Experimental data for Pseudomonas aeruginosa from experimental evolution under different bottleneck sizes and antibiotic selection pressures

We here combined evolution experiments with genomic and genetic analyses to assess whether bottleneck size and antibiotic-induced selection influences the evolutionary path to resistance in pathogenic Pseudomonas aeruginosa, one of the most problematic opportunistic human pathogens. Two sets of evolution experiments were performed across 16 transfers, in which either the aminoglycoside gentamicin or the fluoroquinolone ciprofloxacin were used as antibiotic. The evolutionary response was studied using counts of bacterial cells at the end of each transfer period (i.e., yield) or by calculating the growth rate from regular optical density measurement during the respective transfer periods. For the populations at the end of the evolution experiments, we also determined their antibiotic resistance with the help of standardized dose response curves. Moreover, we performed whole genome sequencing to assess the frequency of variants, which emerged and spread during the evolution experiments. We further focused on variants in two specific genes, which were selectively favoured in the gentamicin evolution experiments, and assessed their relative fitness using competition experiments.
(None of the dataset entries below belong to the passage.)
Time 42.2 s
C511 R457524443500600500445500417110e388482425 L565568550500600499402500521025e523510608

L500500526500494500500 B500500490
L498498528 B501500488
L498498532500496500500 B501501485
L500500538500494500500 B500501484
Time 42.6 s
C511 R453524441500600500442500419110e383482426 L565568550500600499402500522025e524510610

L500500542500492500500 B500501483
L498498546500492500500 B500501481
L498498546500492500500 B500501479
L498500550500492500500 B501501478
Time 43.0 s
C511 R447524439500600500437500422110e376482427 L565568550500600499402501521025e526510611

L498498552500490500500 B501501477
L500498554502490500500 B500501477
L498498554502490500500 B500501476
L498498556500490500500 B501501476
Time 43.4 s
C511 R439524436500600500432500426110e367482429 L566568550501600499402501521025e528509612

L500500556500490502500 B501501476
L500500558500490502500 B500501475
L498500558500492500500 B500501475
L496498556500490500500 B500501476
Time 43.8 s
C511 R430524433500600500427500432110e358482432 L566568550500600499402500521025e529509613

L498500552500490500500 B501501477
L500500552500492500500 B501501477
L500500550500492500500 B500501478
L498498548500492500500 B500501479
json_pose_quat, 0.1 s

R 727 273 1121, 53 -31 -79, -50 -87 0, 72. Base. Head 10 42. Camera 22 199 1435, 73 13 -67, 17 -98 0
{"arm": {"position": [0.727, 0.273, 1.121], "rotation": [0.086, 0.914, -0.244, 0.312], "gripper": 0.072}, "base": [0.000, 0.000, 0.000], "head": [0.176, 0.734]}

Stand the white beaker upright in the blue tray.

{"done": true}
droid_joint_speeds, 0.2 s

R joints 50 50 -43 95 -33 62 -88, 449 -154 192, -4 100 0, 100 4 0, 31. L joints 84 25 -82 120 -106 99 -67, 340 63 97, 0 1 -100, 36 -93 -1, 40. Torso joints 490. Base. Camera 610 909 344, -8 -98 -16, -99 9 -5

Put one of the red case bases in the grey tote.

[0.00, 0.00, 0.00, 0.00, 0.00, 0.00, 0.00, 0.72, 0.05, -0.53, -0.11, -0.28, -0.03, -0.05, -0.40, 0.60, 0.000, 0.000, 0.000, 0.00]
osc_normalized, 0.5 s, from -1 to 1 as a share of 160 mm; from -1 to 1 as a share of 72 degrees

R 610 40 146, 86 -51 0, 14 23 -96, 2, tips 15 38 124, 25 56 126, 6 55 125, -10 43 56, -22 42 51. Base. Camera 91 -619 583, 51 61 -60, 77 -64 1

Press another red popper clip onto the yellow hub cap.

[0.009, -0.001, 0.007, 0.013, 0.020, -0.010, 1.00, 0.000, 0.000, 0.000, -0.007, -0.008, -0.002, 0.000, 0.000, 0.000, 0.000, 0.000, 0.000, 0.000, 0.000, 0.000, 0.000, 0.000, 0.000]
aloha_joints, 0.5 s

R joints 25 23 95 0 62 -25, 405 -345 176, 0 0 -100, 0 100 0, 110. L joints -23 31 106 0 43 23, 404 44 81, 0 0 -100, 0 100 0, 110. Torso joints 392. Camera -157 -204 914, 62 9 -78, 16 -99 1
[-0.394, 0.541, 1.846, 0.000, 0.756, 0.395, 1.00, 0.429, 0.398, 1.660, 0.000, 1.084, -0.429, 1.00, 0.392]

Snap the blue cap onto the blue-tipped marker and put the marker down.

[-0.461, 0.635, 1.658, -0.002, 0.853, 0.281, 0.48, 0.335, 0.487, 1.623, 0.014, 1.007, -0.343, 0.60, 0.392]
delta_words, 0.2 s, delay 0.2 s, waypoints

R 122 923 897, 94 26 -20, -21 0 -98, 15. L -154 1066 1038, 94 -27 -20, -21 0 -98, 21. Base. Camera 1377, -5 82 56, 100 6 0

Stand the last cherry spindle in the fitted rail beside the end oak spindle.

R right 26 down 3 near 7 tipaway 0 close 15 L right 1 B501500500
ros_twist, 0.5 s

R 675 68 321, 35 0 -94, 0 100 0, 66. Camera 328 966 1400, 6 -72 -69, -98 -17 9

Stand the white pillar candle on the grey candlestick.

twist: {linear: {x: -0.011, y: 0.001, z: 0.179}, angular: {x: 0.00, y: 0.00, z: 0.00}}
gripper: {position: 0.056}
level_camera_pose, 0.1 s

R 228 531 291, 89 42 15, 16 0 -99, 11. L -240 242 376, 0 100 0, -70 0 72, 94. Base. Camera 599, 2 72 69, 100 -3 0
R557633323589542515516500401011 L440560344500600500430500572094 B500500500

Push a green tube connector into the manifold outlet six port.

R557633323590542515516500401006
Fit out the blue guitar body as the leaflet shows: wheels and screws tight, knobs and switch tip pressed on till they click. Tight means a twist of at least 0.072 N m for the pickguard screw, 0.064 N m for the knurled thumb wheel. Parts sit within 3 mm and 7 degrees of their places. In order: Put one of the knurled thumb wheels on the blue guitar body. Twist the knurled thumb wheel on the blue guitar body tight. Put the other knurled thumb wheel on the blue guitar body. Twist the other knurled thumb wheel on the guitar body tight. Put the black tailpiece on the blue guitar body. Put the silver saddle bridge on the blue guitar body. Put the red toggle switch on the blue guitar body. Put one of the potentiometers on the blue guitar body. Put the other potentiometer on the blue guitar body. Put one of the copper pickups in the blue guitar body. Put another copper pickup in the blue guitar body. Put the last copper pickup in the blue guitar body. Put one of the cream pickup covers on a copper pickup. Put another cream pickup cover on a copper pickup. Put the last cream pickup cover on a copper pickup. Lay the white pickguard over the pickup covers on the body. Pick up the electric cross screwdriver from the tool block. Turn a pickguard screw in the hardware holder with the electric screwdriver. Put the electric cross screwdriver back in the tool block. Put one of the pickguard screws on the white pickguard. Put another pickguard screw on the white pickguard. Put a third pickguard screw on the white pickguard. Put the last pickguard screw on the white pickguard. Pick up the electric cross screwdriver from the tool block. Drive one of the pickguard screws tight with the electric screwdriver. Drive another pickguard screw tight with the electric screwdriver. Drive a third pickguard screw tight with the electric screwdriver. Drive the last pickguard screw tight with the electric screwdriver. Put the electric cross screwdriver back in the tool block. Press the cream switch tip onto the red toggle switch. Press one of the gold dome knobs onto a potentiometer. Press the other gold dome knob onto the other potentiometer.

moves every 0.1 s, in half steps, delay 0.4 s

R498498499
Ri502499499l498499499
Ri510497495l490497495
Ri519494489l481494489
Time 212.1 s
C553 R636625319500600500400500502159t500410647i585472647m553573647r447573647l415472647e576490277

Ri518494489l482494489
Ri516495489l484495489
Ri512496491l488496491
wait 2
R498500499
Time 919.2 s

We found that antibiotic resistance is favoured under high antibiotic selection and weak bottlenecks, but also under low antibiotic selection and severe bottlenecks. We found that the absence of high resistance under low selection and weak bottlenecks is caused by the spread of low-resistance variants with high competitive fitness under these conditions. We conclude that bottlenecks in combination with drug-induced selection are currently neglected key determinants of pathogen evolution and antibiotic treatment outcome.